Yacin Nadji (Georgia Institute of Technology)
2:35pm–3:15pm Tuesday, May 1, 2018
Implementing AI, Models and Methods
Location: Concourse A
Average rating: *****
(5.00, 2 ratings)

Who is this presentation for?

  • Machine learning engineers

Prerequisite knowledge

  • A basic understanding of evaluating a ML supervised model and graphs

What you'll learn

  • Explore the weaknesses of machine learning in adversarial environments
  • Learn how to adversarially evaluate an ML system
  • Understand the concept of knowledge level of adversaries in ML contexts

Description

As machine learning (ML) is increasingly used in security, practitioners and researchers must understand the pitfalls ML presents in the adversarial context. Attackers currently evade signatures and heuristics, and they evade statistical models too. Yacin Nadji offers some background on the academic security world’s attempt at understanding how to break and fix ML systems, which inevitably devolves into the cat-and-mouse game seen in many facets of security. However, those that can find mice better will stay cats longer.

Yacin begins by providing a high-level background of the adversarial machine learning space before walking you through tearing down, evaluating, and fixing a deployed network-based domain-name generation algorithm detector that uses graph clustering. While the described attacks and fixes are specific to graph clustering, the process used can be applied to other ML systems to perform adversarial evaluation. Novel contributions include evaluating unsupervised graph learning as well as considering the level of knowledge an attacker possesses, which is paramount when ML systems rely on a nonlocal feature space. Consider an ML system that extracts features from a large ISP’s network traffic to detect infected hosts. An adversary that only knows the network traffic of their infections is less equipped to evade this system than an attacker that has compromised the ISP’s training dataset from which the features are constructed.
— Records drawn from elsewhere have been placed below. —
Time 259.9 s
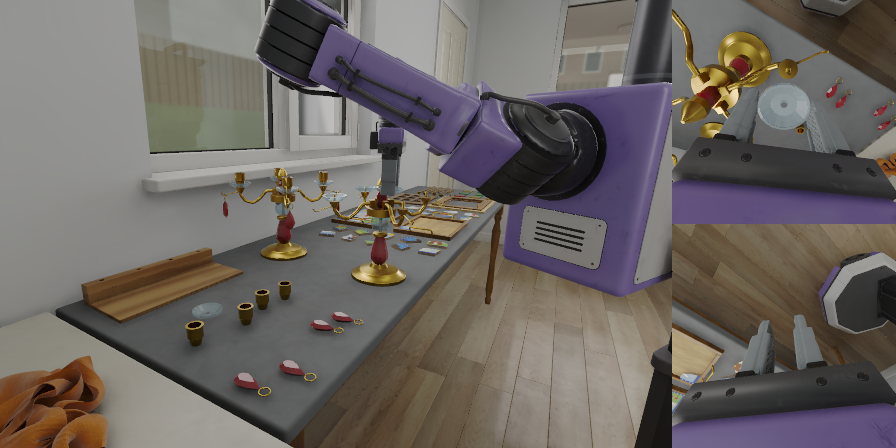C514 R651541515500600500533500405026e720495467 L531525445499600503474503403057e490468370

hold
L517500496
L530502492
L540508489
Prior work often considers an attacker that only has black-box access to the model, but the most sophisticated attackers are likely to have reverse engineered the training dataset or surreptitiously acquired it through illegitimate means. Threat models for ML systems must include these sophisticated attackers if they are to remain relevant.

Photo of Yacin Nadji

Yacin Nadji

Georgia Institute of Technology

Yacin Nadji is a research scientists at the Georgia Institute of Technology. An expert in computer security, he has worked at numerous companies building and improving machine learning-based fraud and abuse detection systems at scale. Yacin is the author of 16 academic publications with over 600 citations, has served as a reviewer for academic security conferences and journals, and has given talks at several industry conferences and symposia. He holds a PhD in computer science from the Georgia Institute of Technology.